The Chancellor, The MP and the Streisand Effect

By Simon Tolson on 15th Mar 2020
Let your Property » Owners Blog » The Chancellor, The MP and the Streisand Effect

In last month's budget & financial round up I highlighted the paragraph hidden in the small print where the chancellor said he would be examining the rules around council tax and business rate exemption for holiday homes.

At the time I wondered if for the second time in a few years our business was seeing a prime example of the Streisand effect and having spoken to other people in the industry I'm sure it is.

For those of you not familiar with the concept the Streisand effect is when an attempt to suppress or ban something ends up having the opposite effect by drawing attention to it.

It was coined in 2003 when when a small website was set up showing aerial photographs of the California coast with the intention of documenting coastal erosion.

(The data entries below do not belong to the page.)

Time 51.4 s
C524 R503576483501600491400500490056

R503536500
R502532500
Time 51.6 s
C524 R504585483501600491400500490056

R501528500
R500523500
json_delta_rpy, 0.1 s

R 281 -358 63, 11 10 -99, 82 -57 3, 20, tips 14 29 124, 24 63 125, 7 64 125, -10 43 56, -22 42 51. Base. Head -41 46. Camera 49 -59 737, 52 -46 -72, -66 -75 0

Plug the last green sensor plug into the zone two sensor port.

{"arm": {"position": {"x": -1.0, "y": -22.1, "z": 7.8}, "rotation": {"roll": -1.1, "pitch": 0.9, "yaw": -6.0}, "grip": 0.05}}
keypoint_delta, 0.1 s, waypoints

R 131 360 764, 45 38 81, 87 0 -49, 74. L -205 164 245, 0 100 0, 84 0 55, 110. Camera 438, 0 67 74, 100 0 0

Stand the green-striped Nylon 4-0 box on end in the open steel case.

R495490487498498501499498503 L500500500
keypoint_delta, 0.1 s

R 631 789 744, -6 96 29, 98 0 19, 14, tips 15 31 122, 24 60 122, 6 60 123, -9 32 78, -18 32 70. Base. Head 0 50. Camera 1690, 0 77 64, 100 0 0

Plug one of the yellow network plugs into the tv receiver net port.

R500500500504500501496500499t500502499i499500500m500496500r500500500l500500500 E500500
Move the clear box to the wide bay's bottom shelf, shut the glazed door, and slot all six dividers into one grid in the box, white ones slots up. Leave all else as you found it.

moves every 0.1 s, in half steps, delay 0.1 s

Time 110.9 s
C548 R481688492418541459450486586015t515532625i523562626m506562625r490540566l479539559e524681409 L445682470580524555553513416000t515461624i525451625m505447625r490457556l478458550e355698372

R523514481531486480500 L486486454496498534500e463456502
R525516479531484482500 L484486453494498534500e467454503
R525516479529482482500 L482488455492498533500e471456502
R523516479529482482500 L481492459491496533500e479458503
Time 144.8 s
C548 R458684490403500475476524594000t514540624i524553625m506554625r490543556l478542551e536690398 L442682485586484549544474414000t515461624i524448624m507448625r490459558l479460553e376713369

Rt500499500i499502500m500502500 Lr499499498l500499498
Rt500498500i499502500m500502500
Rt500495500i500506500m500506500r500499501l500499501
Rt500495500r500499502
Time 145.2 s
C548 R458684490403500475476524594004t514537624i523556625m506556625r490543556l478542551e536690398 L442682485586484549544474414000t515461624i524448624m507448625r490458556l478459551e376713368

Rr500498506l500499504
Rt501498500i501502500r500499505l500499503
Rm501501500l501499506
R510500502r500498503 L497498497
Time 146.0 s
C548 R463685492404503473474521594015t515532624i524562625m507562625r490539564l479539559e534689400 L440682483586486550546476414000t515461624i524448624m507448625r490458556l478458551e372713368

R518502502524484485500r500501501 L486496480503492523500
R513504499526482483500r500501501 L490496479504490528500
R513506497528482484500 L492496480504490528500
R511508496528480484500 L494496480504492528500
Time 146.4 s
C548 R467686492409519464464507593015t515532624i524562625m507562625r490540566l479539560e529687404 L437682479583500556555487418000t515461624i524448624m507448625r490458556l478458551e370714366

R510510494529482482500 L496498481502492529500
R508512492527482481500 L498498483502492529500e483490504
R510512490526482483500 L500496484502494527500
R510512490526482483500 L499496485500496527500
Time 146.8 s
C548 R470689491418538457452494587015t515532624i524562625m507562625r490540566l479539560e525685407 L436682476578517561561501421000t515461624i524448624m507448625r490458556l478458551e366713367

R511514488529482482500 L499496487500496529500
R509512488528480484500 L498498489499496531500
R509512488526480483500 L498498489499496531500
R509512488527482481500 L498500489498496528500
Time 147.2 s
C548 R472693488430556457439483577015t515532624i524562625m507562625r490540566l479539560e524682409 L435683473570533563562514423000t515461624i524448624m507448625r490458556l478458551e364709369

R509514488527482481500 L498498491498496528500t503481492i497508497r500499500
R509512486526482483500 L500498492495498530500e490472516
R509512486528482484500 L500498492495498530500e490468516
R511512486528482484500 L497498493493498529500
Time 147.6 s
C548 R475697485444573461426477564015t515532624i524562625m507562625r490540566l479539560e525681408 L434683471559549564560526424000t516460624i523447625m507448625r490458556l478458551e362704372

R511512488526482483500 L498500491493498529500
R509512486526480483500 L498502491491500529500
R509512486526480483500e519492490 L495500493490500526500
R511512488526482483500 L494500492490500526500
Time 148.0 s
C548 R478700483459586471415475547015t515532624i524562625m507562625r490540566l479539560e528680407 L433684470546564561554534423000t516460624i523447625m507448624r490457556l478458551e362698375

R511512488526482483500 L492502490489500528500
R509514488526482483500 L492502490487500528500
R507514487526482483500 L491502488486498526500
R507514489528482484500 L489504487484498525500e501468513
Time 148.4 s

Barbara Streisand's lawyers filed a lawsuit with the intention of getting them to remove a picture of her beachfront mansion.

Before the legal action the image had only been downloaded 8 times including twice by the Streisand legal team, within months millions of people had seen it.

In 2014 Sandbanks was involved in a classic example of the phenomenon when our MP raised the issue of party houses in Sandbanks disturbing residents with stag and hen parties playing loud music into the night and generally behaving badly.  To illustrate the problem Mr Syms relayed some lurid tales of butlers in the buff, blow up dolls and worse which of course was seized upon with glee by the tabloid press. ‘Millionaires enclave invaded by drunks, naked butlers and prostitutes’ screamed the Daily Mail and many other similar headlines followed.  Never mind that none of the houses in question were actually on Sandbanks or that we were talking about very isolated incidents it was a great story.

Stag and Hen parties are not our business but I know someone who does promote them in the Poole area and page views on their site went from an average of less than 50 a day to nearly 5,000 a day in the following week.  There are no formal records but I think we can safely assume that there were many more incidents in the following year!

Anyway back to the budget announcement where the Chancellor inserted a warning for holiday home owners:

‘Business rates treatment of self-catering and holiday let accommodation – There is concern that some owners of properties that are not genuine businesses may seek to reduce their tax liability by falsely declaring that the property is available for let. To ensure that second properties are subject to the appropriate tax, the government will consult on the criteria under which self-catering and holiday lets become chargeable to business rates rather than council tax.’

This is highlighting that the great benefit of paying no council tax or business rates can actually be achieved without really doing any holiday letting.  5 years ago I was finding that most owners joining us were not aware that they didn’t have to pay council tax but recently the message seems to have got through and most people have claimed their entitlement.

What I haven’t seen up until now is people who aren’t really holiday letting at all pretending to holiday let or more likely doing a very minimal amount just to qualify.  In order to get the considerable tax benefits of being a holiday let you have to pass a threshold of being available for 210 days and let for 105, in other words you have to be serious about it.  For some strange reason the rules to claim relief from council tax and business rates are much less onerous:

‘If your property is in England and available to let for 140 days or more per year, it will be rated as a self-catering property and valued for business rates.’

This clearly leaves the door wide open to abuse- you could make it available for 140 days at £2,000 a night, get no customers but still qualify for business rates and if it’s your only holiday property claim 100% relief.

Now like beggars driving BMWs or benefit claimants living in mansions I’m sure there are cases of people taking advantage of the rules but I’m sure they are very rare.  The Chancellor’s intervention, however, has highlighted the opportunity and with the government a little bit preoccupied at the moment I’m willing to bet that many more people will take advantage.